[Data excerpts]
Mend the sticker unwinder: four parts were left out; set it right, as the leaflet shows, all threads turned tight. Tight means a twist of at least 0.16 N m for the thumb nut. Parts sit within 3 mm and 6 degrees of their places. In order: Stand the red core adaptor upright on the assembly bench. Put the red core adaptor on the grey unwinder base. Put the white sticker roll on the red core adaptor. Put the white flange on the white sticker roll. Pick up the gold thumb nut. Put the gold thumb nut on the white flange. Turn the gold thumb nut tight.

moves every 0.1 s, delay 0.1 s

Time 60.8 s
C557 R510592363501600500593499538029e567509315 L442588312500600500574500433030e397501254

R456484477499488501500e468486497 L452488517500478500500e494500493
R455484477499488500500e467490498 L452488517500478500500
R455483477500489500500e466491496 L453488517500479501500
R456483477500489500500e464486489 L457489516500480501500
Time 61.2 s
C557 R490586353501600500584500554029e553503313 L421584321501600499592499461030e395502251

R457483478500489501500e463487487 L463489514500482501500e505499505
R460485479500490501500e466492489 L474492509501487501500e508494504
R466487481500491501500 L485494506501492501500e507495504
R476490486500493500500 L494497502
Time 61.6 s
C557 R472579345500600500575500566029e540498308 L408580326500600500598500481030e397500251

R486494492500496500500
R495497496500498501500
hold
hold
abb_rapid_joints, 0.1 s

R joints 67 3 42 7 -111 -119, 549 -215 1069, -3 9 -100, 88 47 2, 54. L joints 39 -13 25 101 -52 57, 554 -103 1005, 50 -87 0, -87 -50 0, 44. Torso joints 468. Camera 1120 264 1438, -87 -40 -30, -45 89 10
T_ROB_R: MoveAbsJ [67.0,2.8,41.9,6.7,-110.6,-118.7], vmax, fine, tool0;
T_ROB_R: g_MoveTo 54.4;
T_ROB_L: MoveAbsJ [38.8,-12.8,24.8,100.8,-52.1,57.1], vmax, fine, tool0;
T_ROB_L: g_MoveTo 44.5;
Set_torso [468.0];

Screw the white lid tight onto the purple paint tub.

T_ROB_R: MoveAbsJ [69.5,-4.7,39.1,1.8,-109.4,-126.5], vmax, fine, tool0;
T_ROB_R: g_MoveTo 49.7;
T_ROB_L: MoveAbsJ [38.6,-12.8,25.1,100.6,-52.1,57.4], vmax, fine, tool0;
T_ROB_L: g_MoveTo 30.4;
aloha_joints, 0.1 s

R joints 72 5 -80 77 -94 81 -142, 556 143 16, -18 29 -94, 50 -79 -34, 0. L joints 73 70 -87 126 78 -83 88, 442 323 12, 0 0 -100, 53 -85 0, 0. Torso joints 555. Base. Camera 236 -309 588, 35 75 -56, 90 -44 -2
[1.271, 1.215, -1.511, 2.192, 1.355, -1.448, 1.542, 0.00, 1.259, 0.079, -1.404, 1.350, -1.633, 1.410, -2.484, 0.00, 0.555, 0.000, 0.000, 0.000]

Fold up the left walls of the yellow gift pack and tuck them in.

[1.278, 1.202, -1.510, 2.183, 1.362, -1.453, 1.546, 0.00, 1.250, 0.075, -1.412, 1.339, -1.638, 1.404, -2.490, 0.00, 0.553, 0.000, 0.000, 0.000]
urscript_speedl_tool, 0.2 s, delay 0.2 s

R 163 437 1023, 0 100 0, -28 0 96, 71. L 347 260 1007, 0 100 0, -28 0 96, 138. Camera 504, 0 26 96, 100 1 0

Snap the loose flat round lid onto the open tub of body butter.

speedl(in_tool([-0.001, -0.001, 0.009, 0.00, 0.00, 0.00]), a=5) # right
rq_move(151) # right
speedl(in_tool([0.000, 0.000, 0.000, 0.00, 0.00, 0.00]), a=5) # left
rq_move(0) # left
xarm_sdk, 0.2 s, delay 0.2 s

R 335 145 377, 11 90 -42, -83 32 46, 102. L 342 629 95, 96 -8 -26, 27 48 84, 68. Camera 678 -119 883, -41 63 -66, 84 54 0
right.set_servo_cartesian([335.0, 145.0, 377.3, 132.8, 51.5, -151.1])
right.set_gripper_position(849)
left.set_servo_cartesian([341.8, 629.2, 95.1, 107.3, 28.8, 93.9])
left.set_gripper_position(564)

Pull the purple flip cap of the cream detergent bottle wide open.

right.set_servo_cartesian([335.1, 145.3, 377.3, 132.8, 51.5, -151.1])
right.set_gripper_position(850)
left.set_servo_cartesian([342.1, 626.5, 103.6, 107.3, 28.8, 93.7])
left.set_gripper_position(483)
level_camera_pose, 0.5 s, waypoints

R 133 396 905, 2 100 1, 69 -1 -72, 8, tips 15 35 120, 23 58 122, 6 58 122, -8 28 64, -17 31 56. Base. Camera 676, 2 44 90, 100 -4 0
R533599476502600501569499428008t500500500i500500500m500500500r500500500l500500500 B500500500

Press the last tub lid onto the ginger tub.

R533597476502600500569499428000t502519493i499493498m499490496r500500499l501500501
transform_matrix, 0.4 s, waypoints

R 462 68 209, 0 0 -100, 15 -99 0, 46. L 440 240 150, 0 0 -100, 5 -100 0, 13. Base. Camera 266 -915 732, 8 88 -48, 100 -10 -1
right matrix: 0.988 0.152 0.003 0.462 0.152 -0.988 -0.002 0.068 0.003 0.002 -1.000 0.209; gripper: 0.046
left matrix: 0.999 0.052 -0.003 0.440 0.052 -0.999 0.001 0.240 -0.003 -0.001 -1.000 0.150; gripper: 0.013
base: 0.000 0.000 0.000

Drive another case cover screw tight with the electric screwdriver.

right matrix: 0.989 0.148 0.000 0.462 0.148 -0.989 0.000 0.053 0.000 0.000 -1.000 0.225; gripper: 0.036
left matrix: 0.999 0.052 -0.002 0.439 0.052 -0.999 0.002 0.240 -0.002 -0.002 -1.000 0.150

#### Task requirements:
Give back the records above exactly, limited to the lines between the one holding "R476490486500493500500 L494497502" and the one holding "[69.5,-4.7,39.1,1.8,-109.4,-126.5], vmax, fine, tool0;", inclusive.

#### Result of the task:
R476490486500493500500 L494497502
Time 61.6 s
C557 R472579345500600500575500566029e540498308 L408580326500600500598500481030e397500251

R486494492500496500500
R495497496500498501500
hold
hold
abb_rapid_joints, 0.1 s

R joints 67 3 42 7 -111 -119, 549 -215 1069, -3 9 -100, 88 47 2, 54. L joints 39 -13 25 101 -52 57, 554 -103 1005, 50 -87 0, -87 -50 0, 44. Torso joints 468. Camera 1120 264 1438, -87 -40 -30, -45 89 10
T_ROB_R: MoveAbsJ [67.0,2.8,41.9,6.7,-110.6,-118.7], vmax, fine, tool0;
T_ROB_R: g_MoveTo 54.4;
T_ROB_L: MoveAbsJ [38.8,-12.8,24.8,100.8,-52.1,57.1], vmax, fine, tool0;
T_ROB_L: g_MoveTo 44.5;
Set_torso [468.0];

Screw the white lid tight onto the purple paint tub.

T_ROB_R: MoveAbsJ [69.5,-4.7,39.1,1.8,-109.4,-126.5], vmax, fine, tool0;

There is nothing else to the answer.